まあ、それはいいとして、ギルドカードの方も生産に入ってもらった。枚数が枚数だけに、純粋に製造時間がかかるから。間に合いそうになければ手動で手伝うこととしよう。
『……歌を記録しました』
めいちゃんが律儀に歌を記録したようだ。何千年か後になって、再びこの迷宮が遺跡になったころ、発掘者は、この歌を聴いて驚くのだ。
「ヤック・デカルチャー!」
なーんて叫ぶんだぜ。ブービートラップも仕掛けておくぜ。
「めいちゃん、人工魔核にチャージしている魔力は足りそう?」
『……ギルドカードは指定の枚数を製造しますと、人工魔核の魔力残量は四十パーセントほどになります。……現在の残量は七十パーセントほどです』
うーん、危険域と言えなくもないね。
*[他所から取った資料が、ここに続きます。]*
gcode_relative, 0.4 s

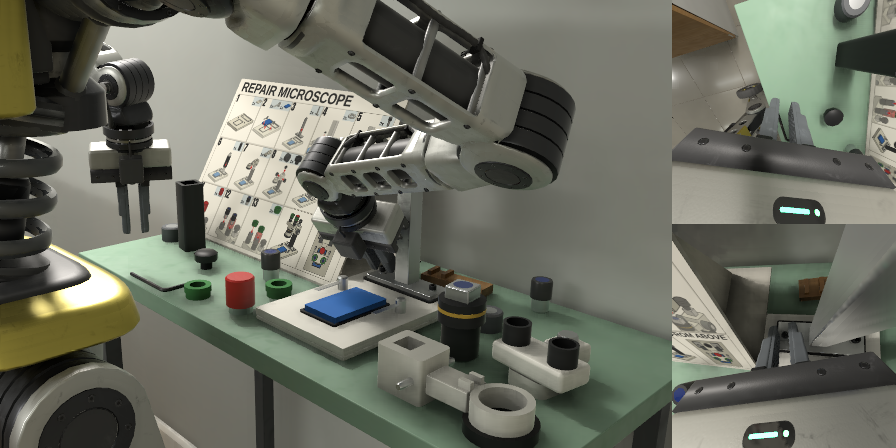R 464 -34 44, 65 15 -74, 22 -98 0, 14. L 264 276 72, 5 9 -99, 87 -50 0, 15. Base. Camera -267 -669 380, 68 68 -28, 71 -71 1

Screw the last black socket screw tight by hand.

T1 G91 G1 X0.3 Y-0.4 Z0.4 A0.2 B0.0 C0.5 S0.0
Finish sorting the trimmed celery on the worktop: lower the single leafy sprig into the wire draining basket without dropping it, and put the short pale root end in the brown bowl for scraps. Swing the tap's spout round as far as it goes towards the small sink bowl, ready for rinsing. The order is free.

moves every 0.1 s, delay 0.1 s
事前にチャージしておこう。
中央管理室に移動して、人工魔核に手を添える。
「えーとね、倒れるから、ベッドに運んでおいてくれる?」
『……了解しました、マスター』
「ふんっ」
ぐんぐん魔力が吸い取られていく。
ああ、今日は色々やって疲れたよ。
――――おやすみ、パトラッシュ。
※右に競馬場、左にビール工場が正しいデス。
※魔法陣描き小唄のサビ部分は某大学の校歌のメロディーに乗せて。
※無理なダイエットの歌も某大学の校歌のメロディーです。